A $350 million Medicaid rate cut from Texas Lawmakers goes into effect July 15, and the CEO of Any Baby Can claims those cuts could greatly affect their ability to provide treatment.
The Health and Human Services made the decision, and now after a year-long legal battle, the cuts are scheduled to take place.
Therapists through Any Baby Can's Early Childhood Intervention (ECI) program have been working with 3-year-old Gerardo Reyes for years. He was born with fluid in his brain and not enough brain tissue.
"It was just shocking to hear that news,” said his mother Mayra Reyes.
Doctors told Reyes her son wouldn’t live to be one.
"They told us my son was supposed to be deaf, not able to talk, blind, and in case he would make it he would be like a vegetable,” said Reyes.
Now with therapy, he can walk, knows his shapes, and can identify colors -- in both English and Spanish.
"We know that through various therapies applied during the first 3 years of life, we can really make great advances in helping that child overcome some of those challenges,” said Andy Miller, president and CEO of Any Baby Can.
The program works with children like Gerardo -- who have disabilities or developmental delays -- until they're 3-years-old.
But the cuts to Medicaid would reduce the money for physical, speech, and occupational therapy.
"It's really disappointing that the state is pulling back on that because the family’s needs aren't going to go away,” said Miller.
The nonprofit serves about 500 children a year in their ECI program.
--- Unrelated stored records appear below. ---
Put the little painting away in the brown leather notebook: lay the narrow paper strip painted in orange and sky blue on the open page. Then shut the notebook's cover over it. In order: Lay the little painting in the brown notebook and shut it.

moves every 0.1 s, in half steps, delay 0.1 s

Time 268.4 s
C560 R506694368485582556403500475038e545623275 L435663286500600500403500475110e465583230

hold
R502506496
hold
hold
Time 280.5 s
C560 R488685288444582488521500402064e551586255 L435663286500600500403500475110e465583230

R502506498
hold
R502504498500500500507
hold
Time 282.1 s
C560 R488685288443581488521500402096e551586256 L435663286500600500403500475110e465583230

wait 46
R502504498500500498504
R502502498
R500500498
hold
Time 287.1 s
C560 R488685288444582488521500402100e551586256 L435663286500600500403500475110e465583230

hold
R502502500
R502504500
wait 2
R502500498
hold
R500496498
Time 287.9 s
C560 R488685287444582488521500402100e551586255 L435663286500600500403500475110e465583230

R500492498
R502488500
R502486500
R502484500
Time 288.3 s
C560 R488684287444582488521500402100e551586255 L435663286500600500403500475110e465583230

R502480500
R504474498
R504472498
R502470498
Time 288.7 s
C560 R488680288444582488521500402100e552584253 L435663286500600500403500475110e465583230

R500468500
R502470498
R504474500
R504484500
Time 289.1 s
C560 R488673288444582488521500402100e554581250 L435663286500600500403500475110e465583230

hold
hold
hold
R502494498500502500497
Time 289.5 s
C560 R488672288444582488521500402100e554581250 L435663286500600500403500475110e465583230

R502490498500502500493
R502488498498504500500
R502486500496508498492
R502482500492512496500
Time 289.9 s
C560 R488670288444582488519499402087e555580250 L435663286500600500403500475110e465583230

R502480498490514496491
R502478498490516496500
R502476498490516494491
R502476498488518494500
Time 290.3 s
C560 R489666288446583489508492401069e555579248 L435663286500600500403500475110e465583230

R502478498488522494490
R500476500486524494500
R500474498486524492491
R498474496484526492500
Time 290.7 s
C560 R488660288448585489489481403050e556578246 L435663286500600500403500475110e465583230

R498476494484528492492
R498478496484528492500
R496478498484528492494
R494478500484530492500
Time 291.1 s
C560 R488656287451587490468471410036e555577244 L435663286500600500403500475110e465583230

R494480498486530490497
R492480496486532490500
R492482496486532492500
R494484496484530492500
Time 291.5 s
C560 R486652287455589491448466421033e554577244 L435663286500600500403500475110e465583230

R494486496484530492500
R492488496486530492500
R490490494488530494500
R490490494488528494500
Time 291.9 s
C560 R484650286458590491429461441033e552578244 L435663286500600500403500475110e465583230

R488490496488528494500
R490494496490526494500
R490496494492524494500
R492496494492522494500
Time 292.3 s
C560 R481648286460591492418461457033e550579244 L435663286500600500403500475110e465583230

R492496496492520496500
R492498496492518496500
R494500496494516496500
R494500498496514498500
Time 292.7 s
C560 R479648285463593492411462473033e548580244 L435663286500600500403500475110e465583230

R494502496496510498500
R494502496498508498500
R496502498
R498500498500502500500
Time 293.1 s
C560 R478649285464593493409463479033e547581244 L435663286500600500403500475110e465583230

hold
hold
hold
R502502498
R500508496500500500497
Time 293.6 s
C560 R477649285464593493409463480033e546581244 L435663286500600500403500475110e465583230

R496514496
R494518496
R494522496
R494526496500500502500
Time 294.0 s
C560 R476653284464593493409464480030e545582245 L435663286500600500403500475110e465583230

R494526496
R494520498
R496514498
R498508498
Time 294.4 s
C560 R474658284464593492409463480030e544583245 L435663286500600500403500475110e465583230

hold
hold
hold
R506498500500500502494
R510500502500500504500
Miller said there are more families who need the support.
Miller added they already use about $200,000 from charitable donations to make the program sustainable -- and with these cuts, he said it puts the whole program in question.
"It's disappointing to see such short sightedness in terms of cutting necessary programs during the first 3 years of life when we know they can be so impactful,” said Miller.
The program encourages parents like Reyes to keep working with their children, even after the therapists leave.
"As a parent you're like I can't give up,” said Reyes.
Now they hope lawmakers won't either.